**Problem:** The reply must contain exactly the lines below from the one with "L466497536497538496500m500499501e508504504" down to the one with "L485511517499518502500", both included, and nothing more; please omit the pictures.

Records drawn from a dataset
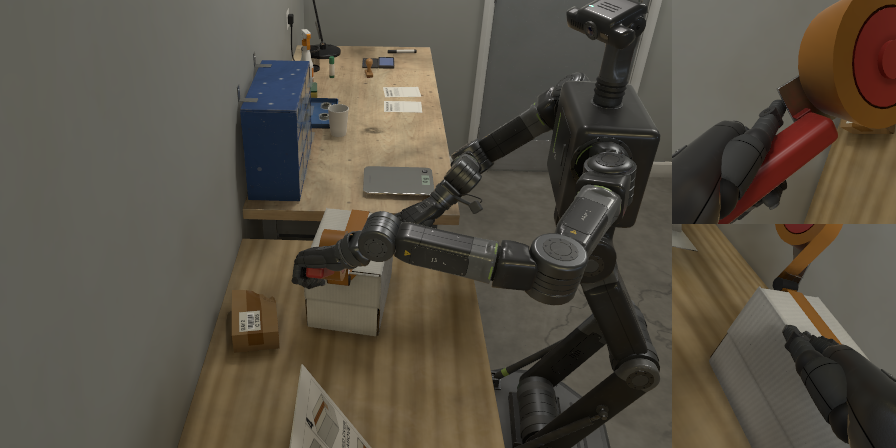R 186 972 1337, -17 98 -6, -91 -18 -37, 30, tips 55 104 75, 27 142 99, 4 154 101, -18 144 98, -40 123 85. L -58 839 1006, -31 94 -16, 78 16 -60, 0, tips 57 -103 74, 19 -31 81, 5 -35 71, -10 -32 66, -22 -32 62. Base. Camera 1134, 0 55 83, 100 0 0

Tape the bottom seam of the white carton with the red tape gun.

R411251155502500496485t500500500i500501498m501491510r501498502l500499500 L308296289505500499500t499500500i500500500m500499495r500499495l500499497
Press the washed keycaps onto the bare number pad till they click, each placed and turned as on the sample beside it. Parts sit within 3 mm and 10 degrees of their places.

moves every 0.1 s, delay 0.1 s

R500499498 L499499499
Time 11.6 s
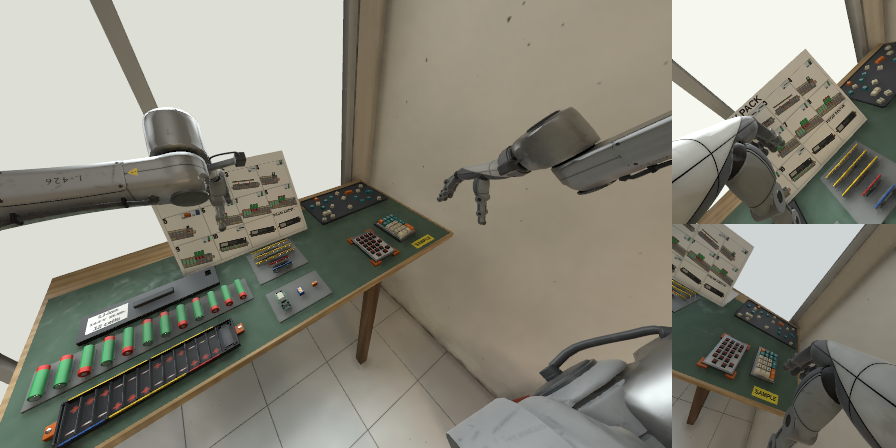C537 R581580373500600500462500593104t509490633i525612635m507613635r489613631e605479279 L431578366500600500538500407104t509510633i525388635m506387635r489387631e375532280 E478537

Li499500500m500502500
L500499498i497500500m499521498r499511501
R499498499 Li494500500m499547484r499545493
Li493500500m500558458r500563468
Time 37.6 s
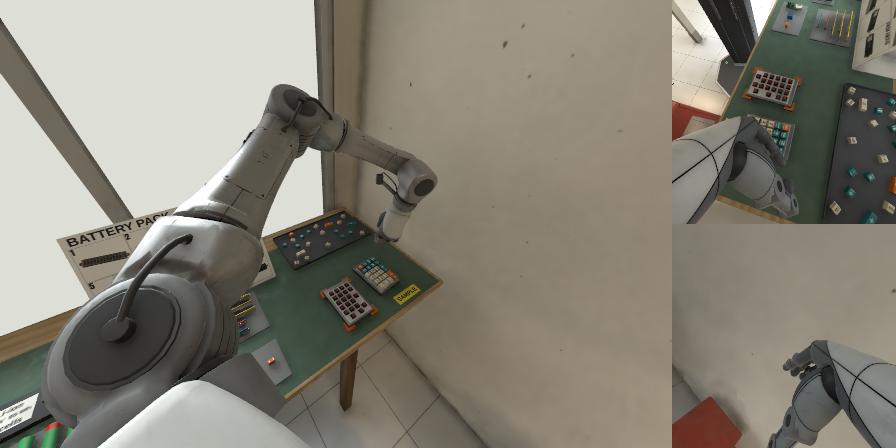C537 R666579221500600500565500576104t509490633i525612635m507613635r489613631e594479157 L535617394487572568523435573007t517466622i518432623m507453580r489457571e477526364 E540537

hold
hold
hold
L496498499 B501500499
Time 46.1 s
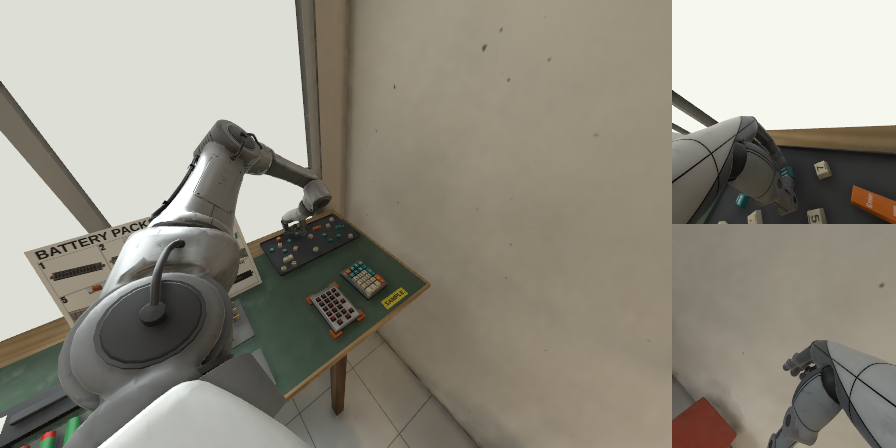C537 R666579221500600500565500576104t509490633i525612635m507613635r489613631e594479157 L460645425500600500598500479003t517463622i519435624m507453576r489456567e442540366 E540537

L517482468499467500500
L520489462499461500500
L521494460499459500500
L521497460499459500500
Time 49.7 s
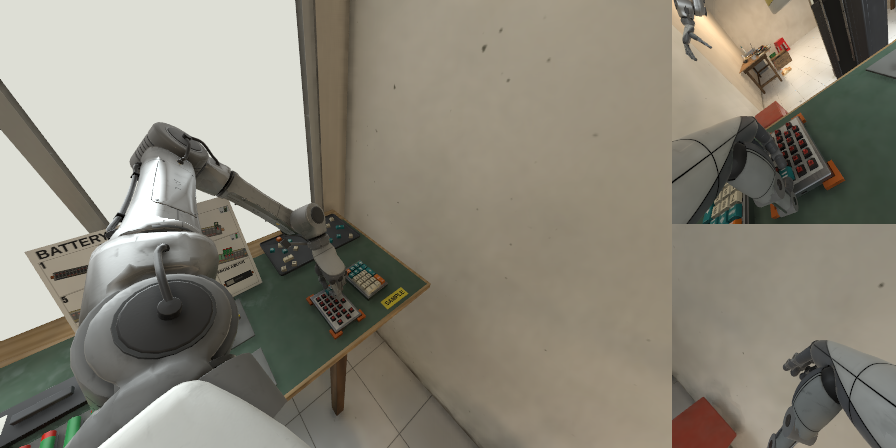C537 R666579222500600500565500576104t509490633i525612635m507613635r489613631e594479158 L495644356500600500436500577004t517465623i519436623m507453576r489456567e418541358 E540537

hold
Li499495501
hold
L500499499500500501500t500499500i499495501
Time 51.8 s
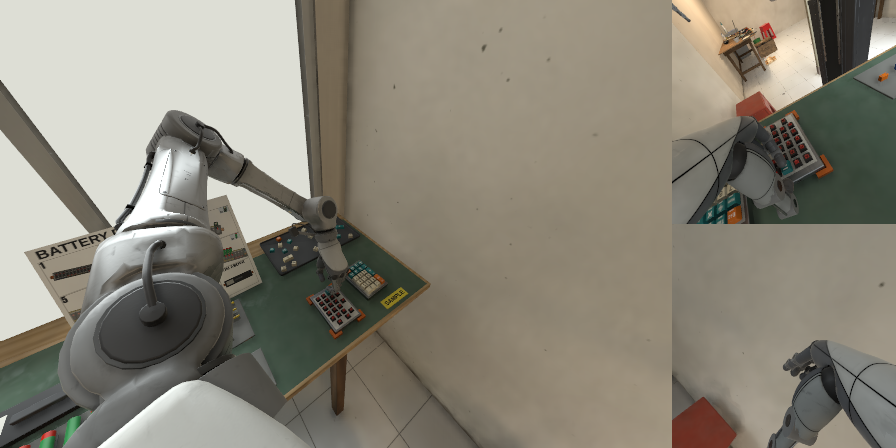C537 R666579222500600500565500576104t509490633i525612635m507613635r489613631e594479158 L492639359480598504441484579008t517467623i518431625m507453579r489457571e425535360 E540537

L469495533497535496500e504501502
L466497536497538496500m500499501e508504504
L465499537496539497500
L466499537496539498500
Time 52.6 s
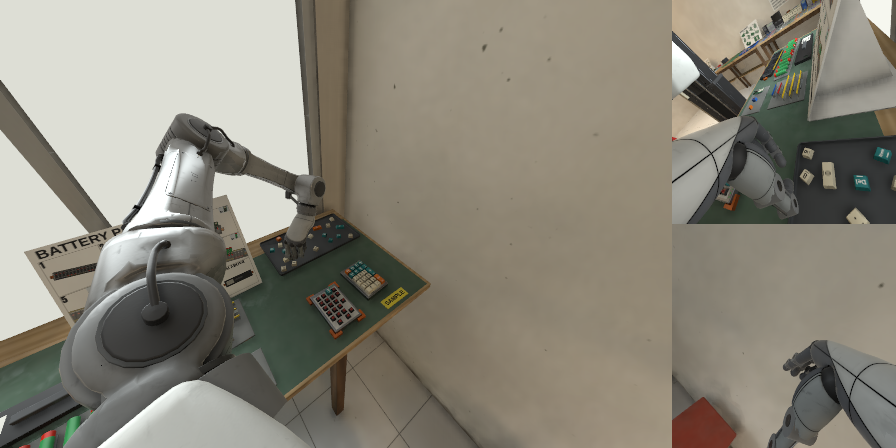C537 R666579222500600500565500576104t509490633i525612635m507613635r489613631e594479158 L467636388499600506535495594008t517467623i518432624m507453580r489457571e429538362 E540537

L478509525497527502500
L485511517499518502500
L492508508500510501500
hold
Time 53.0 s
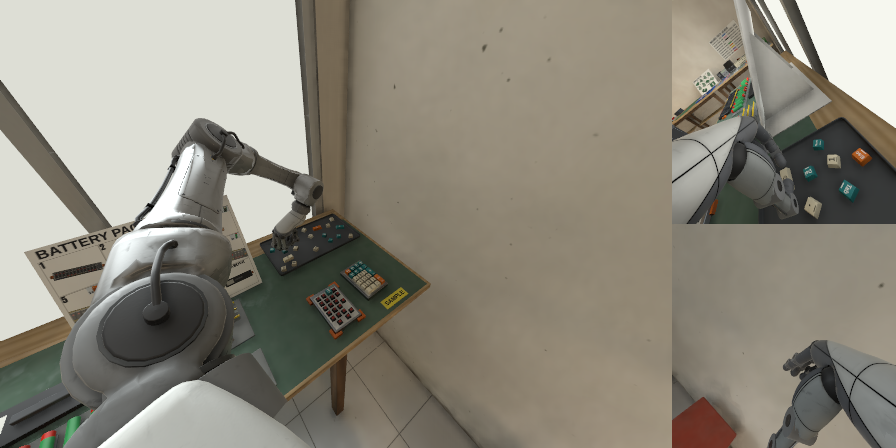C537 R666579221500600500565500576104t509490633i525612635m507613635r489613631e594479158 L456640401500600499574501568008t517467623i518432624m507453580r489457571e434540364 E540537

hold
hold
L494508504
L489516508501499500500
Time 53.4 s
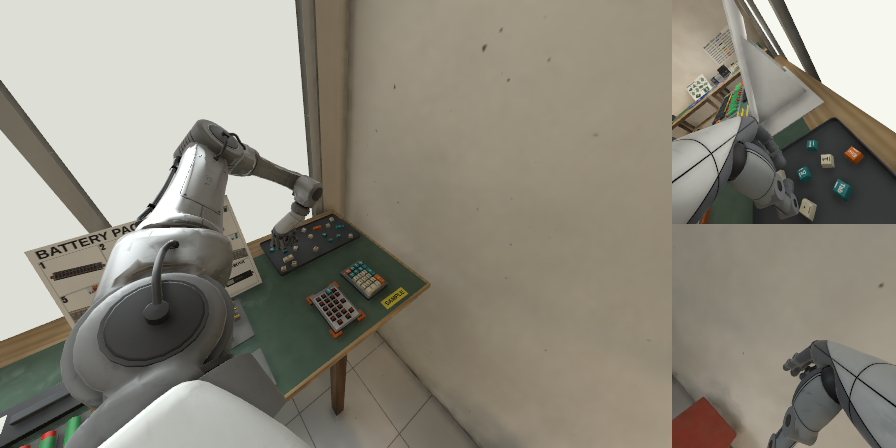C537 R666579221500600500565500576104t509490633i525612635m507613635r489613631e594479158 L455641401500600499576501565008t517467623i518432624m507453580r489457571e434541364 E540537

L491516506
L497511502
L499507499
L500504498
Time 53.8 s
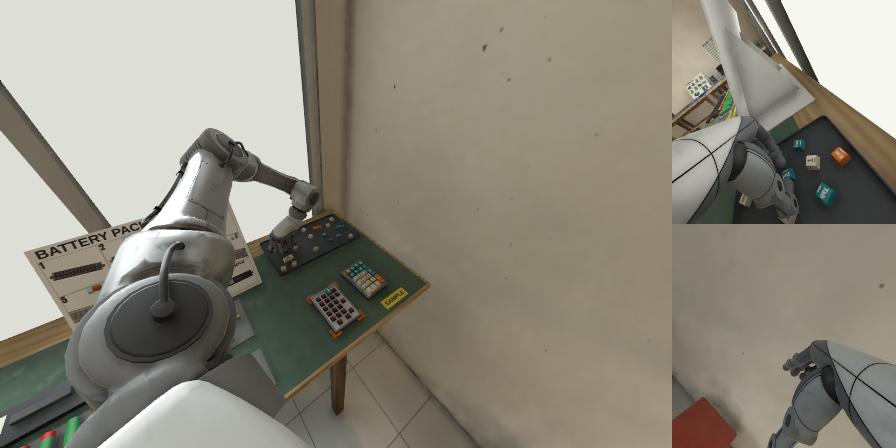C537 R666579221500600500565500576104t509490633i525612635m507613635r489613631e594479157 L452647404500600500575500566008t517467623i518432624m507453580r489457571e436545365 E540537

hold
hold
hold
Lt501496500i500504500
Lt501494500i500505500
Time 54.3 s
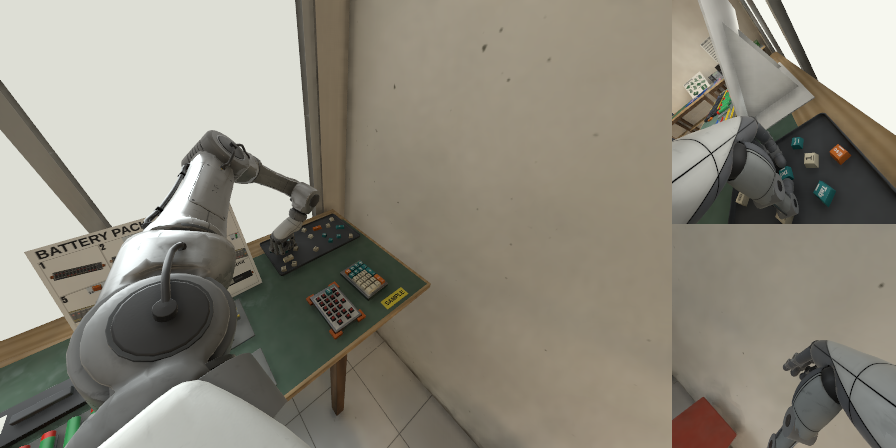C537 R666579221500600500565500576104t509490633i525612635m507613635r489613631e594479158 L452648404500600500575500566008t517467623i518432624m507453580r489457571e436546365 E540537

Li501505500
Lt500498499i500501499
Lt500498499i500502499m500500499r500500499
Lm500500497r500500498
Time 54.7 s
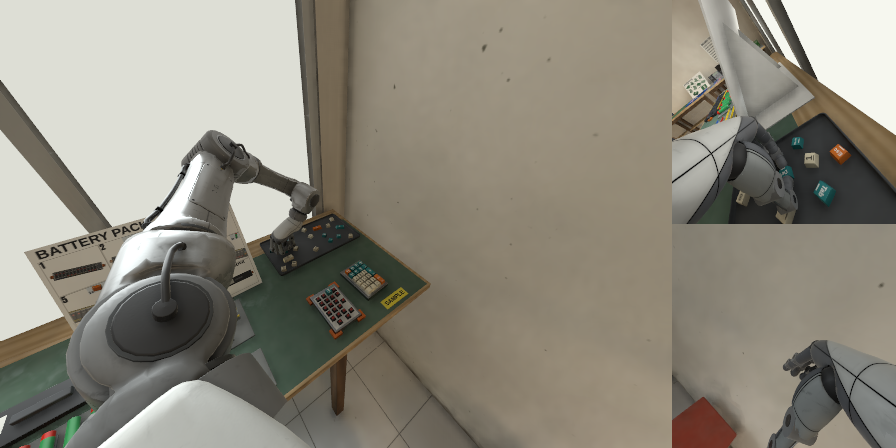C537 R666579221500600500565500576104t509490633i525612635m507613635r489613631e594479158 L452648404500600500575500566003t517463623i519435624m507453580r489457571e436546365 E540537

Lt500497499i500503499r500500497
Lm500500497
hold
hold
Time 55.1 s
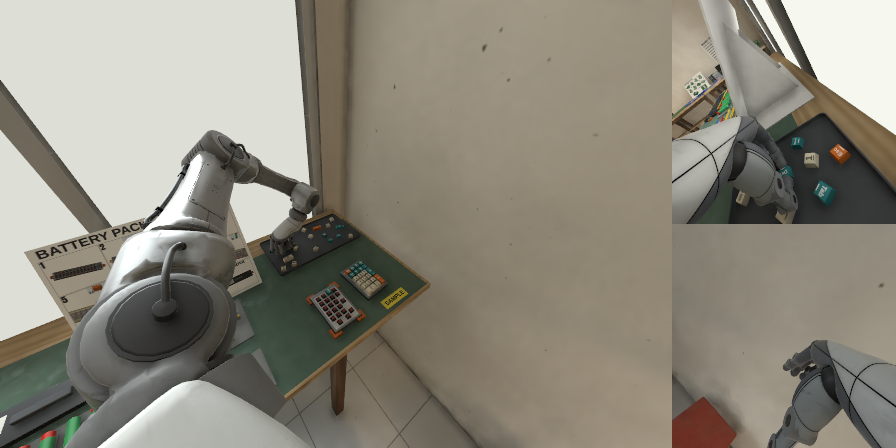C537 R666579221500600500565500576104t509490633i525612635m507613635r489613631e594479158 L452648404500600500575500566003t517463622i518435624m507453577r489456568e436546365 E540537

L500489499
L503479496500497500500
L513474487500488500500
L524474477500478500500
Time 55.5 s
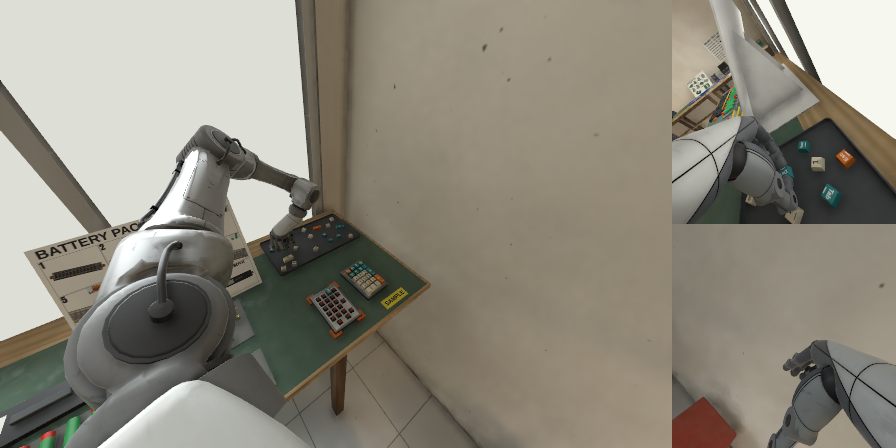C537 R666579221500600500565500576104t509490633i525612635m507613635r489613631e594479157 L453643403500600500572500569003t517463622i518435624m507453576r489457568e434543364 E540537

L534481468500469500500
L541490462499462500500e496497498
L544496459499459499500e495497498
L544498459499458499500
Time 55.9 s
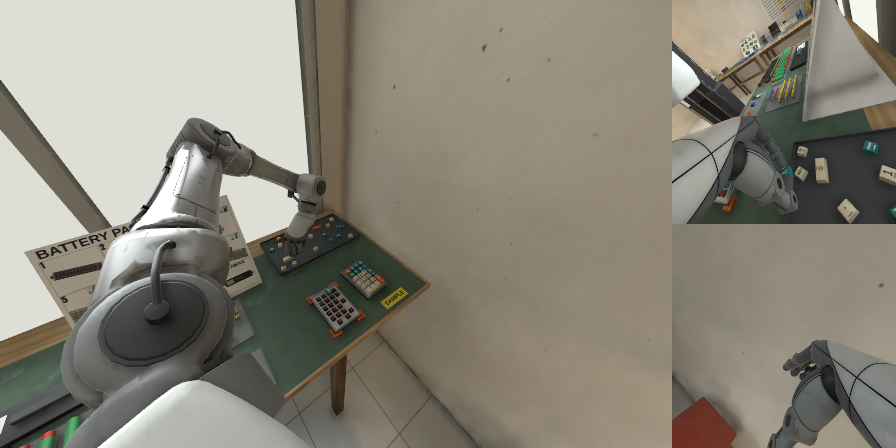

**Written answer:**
L466497536497538496500m500499501e508504504
L465499537496539497500
L466499537496539498500
Time 52.6 s
C537 R666579222500600500565500576104t509490633i525612635m507613635r489613631e594479158 L467636388499600506535495594008t517467623i518432624m507453580r489457571e429538362 E540537

L478509525497527502500
L485511517499518502500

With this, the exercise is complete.